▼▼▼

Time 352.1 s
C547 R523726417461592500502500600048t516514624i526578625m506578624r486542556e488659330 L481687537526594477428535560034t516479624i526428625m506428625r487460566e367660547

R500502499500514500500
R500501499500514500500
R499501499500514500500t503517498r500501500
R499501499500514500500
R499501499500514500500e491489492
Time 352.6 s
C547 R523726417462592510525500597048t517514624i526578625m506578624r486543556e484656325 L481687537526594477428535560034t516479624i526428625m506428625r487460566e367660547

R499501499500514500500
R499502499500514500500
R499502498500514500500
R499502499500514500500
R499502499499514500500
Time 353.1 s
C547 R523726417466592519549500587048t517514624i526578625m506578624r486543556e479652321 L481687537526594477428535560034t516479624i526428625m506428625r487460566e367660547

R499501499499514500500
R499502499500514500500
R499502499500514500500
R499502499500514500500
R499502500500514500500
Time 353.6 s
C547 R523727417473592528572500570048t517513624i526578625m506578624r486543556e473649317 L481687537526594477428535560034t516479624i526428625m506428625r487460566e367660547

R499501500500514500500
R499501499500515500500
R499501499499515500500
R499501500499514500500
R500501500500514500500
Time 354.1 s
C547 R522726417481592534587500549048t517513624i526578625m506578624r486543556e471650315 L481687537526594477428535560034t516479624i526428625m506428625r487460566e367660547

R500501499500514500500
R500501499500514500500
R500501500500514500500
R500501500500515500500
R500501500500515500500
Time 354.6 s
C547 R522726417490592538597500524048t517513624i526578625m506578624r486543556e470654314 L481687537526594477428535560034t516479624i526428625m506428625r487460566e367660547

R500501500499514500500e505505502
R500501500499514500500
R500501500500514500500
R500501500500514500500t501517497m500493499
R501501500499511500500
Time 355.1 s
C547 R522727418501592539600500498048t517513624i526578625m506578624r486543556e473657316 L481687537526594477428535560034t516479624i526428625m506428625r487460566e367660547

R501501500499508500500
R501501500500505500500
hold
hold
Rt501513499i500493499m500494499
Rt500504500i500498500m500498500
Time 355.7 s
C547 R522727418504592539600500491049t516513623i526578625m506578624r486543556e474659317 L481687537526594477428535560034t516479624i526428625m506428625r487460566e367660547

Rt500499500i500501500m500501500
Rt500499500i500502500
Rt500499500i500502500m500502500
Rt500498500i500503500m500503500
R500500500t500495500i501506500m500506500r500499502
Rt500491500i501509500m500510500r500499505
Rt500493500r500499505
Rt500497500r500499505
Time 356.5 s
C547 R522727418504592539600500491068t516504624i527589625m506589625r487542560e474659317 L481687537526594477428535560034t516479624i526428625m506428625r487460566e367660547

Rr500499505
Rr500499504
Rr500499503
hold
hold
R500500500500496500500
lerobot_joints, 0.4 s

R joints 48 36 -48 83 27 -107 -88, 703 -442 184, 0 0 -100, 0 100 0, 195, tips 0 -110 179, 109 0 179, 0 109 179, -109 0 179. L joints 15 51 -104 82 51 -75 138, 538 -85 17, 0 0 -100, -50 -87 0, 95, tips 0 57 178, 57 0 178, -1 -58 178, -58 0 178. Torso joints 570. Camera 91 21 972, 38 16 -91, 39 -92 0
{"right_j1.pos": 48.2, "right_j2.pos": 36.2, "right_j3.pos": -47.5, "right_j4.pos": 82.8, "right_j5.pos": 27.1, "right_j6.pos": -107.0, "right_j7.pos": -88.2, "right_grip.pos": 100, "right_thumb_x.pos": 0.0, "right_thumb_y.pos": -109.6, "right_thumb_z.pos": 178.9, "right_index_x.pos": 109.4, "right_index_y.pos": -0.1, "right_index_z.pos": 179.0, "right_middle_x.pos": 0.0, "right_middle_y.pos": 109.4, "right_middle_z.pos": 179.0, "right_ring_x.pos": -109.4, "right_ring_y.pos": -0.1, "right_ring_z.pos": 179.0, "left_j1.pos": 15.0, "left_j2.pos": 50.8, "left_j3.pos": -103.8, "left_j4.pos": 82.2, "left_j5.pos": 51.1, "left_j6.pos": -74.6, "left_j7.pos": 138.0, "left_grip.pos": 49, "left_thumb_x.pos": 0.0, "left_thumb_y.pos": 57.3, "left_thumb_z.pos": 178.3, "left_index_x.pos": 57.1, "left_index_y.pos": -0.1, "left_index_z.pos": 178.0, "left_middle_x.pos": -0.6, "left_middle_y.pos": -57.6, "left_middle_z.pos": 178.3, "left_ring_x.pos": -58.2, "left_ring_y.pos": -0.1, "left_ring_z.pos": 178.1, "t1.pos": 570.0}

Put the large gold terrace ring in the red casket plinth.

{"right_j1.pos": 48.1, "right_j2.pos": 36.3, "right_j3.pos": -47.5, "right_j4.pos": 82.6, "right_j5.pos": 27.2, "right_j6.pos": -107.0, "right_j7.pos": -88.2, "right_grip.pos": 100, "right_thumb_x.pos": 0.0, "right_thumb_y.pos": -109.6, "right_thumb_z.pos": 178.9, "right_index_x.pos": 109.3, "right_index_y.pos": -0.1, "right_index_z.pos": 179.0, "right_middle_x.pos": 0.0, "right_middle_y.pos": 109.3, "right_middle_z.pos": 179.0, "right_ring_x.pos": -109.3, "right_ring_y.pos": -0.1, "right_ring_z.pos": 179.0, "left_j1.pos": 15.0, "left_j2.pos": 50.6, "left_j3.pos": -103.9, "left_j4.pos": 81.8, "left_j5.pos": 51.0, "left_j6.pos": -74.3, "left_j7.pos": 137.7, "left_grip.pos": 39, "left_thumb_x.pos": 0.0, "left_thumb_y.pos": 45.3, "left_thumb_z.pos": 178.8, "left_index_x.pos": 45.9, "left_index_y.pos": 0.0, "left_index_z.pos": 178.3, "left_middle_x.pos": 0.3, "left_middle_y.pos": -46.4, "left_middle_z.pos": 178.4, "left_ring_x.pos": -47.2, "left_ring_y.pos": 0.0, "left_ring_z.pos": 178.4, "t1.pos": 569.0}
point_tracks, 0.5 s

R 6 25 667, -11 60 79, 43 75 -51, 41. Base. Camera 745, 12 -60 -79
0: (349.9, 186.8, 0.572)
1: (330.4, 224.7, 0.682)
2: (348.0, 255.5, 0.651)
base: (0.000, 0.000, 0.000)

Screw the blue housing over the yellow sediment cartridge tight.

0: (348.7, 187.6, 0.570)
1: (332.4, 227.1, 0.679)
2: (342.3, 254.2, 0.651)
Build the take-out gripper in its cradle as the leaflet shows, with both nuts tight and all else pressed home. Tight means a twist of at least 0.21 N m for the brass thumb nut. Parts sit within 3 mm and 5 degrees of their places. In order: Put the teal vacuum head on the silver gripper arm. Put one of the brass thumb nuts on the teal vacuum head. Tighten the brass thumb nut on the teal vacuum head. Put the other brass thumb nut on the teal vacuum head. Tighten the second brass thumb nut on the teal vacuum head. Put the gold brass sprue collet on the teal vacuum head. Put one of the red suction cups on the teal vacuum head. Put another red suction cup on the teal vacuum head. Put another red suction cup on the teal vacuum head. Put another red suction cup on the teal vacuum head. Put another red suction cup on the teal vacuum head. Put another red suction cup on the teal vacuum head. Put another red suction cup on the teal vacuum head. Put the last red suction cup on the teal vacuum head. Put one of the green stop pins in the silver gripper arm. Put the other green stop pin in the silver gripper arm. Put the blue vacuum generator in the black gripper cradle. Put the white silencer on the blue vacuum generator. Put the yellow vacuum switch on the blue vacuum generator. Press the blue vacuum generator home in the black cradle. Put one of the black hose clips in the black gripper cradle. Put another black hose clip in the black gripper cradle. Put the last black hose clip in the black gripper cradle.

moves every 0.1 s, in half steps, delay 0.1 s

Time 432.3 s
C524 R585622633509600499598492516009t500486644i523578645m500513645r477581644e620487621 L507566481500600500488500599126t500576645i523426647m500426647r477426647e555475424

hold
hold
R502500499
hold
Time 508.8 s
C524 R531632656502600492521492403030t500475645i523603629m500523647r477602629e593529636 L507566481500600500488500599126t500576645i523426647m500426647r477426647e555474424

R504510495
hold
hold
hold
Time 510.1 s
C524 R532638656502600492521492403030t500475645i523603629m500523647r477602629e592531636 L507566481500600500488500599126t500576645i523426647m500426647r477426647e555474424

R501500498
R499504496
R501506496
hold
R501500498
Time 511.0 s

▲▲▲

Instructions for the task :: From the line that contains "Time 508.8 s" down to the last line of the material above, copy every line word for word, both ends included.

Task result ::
Time 508.8 s
C524 R531632656502600492521492403030t500475645i523603629m500523647r477602629e593529636 L507566481500600500488500599126t500576645i523426647m500426647r477426647e555474424

R504510495
hold
hold
hold
Time 510.1 s
C524 R532638656502600492521492403030t500475645i523603629m500523647r477602629e592531636 L507566481500600500488500599126t500576645i523426647m500426647r477426647e555474424

R501500498
R499504496
R501506496
hold
R501500498
Time 511.0 s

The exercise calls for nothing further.